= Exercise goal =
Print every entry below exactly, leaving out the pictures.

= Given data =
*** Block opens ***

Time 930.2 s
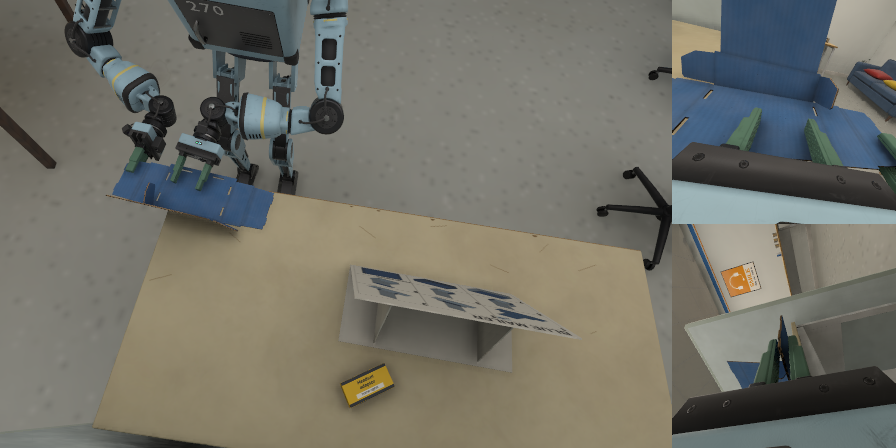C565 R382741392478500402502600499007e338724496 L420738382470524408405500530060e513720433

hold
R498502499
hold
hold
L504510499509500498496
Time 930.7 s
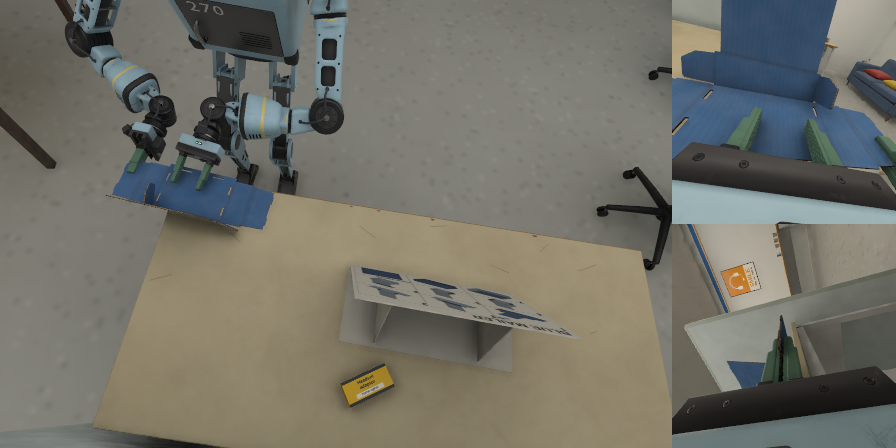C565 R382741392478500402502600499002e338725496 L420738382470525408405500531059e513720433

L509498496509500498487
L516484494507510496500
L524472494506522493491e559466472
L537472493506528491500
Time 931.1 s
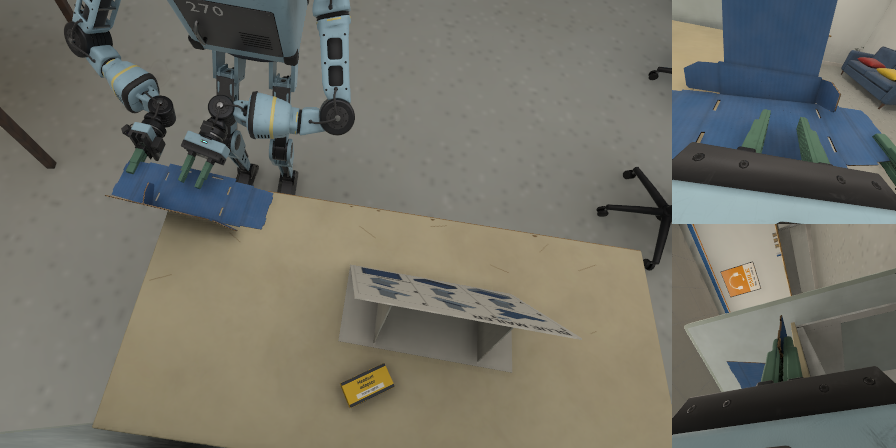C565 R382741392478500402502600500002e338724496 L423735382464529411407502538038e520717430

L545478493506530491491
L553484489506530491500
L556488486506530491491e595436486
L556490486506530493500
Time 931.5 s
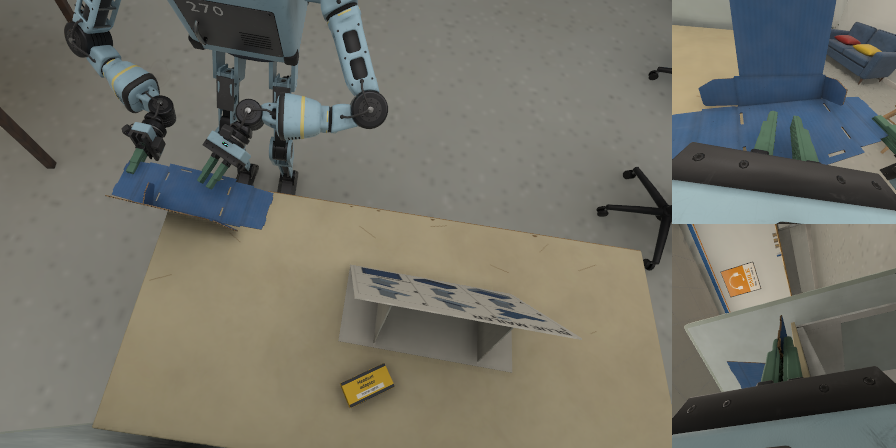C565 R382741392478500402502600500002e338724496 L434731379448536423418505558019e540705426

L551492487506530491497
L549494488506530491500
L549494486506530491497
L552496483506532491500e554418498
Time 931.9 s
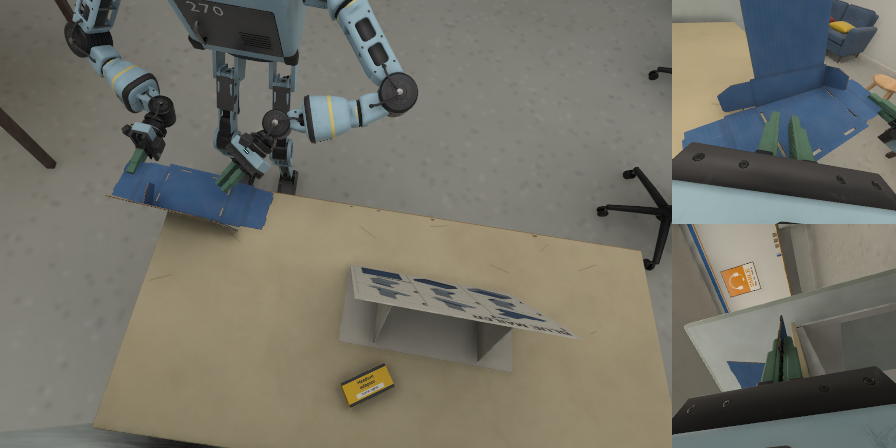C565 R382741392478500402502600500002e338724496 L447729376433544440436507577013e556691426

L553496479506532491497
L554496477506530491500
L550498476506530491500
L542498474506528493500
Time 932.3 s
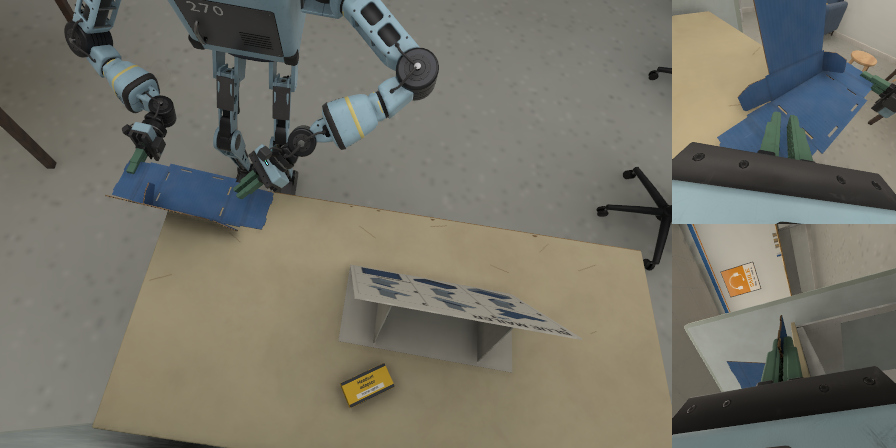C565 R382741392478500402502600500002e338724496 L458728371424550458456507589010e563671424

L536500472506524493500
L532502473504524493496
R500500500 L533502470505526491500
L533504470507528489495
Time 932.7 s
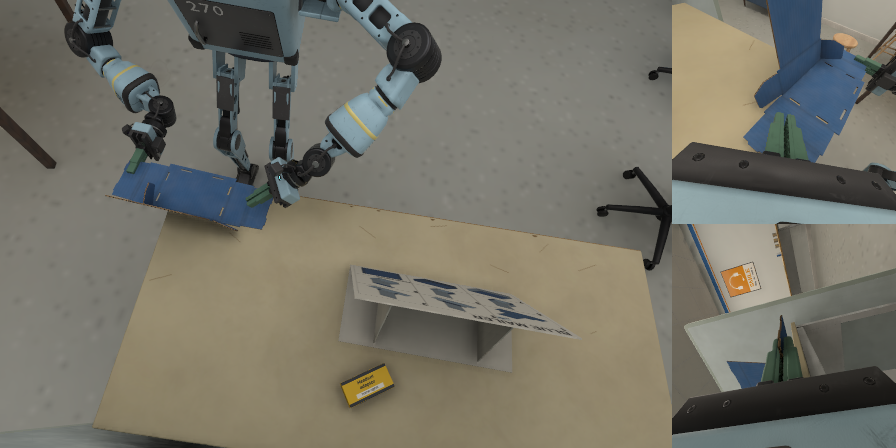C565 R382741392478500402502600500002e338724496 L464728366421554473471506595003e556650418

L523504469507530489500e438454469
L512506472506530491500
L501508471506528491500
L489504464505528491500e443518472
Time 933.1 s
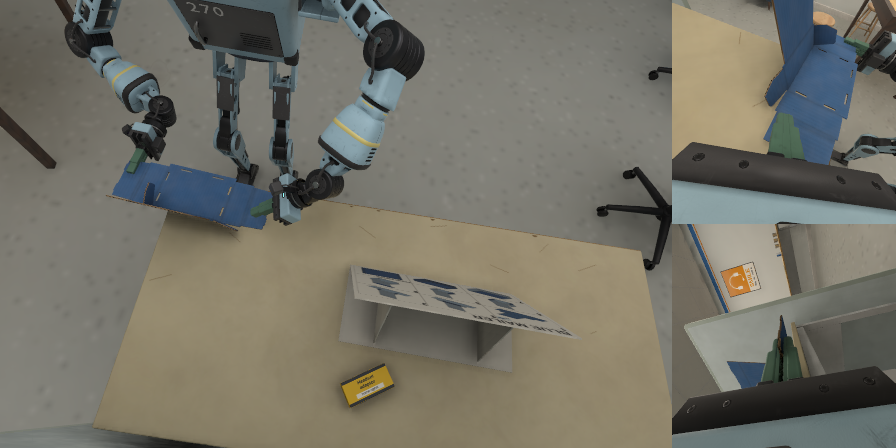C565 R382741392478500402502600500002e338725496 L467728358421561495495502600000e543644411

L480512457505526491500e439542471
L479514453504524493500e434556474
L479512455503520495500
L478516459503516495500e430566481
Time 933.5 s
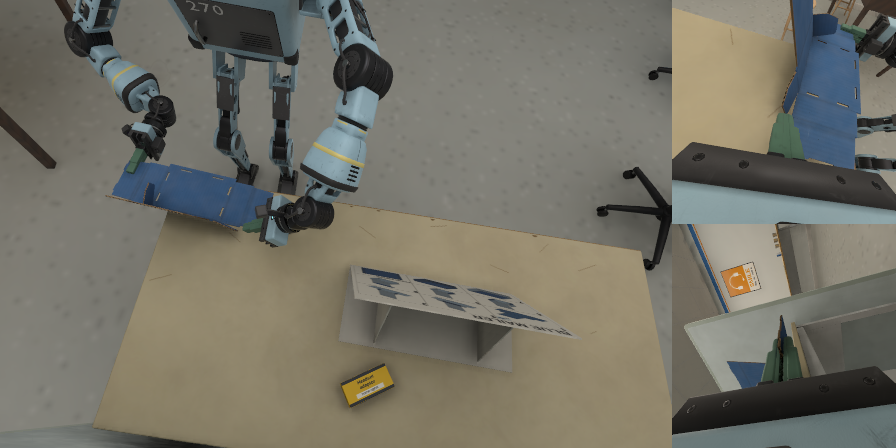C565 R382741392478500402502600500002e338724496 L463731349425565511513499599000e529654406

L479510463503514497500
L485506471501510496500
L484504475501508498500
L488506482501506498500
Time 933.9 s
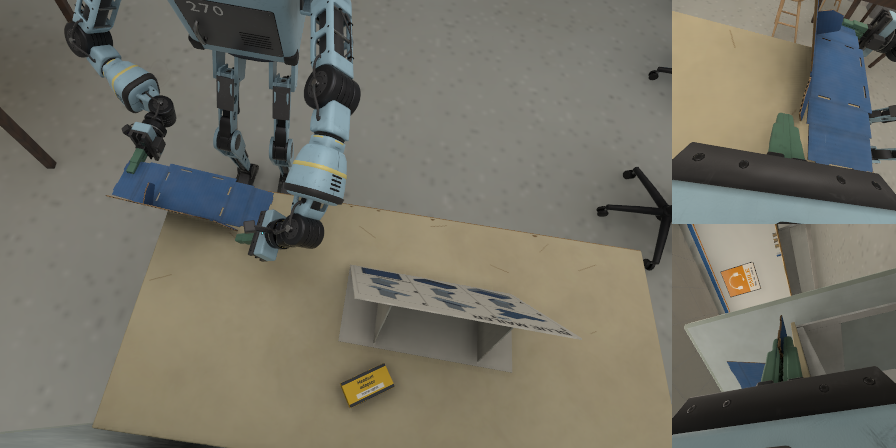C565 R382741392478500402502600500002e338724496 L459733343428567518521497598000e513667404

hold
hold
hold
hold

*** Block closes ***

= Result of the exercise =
Time 930.2 s
C565 R382741392478500402502600499007e338724496 L420738382470524408405500530060e513720433

hold
R498502499
hold
hold
L504510499509500498496
Time 930.7 s
C565 R382741392478500402502600499002e338725496 L420738382470525408405500531059e513720433

L509498496509500498487
L516484494507510496500
L524472494506522493491e559466472
L537472493506528491500
Time 931.1 s
C565 R382741392478500402502600500002e338724496 L423735382464529411407502538038e520717430

L545478493506530491491
L553484489506530491500
L556488486506530491491e595436486
L556490486506530493500
Time 931.5 s
C565 R382741392478500402502600500002e338724496 L434731379448536423418505558019e540705426

L551492487506530491497
L549494488506530491500
L549494486506530491497
L552496483506532491500e554418498
Time 931.9 s
C565 R382741392478500402502600500002e338724496 L447729376433544440436507577013e556691426

L553496479506532491497
L554496477506530491500
L550498476506530491500
L542498474506528493500
Time 932.3 s
C565 R382741392478500402502600500002e338724496 L458728371424550458456507589010e563671424

L536500472506524493500
L532502473504524493496
R500500500 L533502470505526491500
L533504470507528489495
Time 932.7 s
C565 R382741392478500402502600500002e338724496 L464728366421554473471506595003e556650418

L523504469507530489500e438454469
L512506472506530491500
L501508471506528491500
L489504464505528491500e443518472
Time 933.1 s
C565 R382741392478500402502600500002e338725496 L467728358421561495495502600000e543644411

L480512457505526491500e439542471
L479514453504524493500e434556474
L479512455503520495500
L478516459503516495500e430566481
Time 933.5 s
C565 R382741392478500402502600500002e338724496 L463731349425565511513499599000e529654406

L479510463503514497500
L485506471501510496500
L484504475501508498500
L488506482501506498500
Time 933.9 s
C565 R382741392478500402502600500002e338724496 L459733343428567518521497598000e513667404

hold
hold
hold
hold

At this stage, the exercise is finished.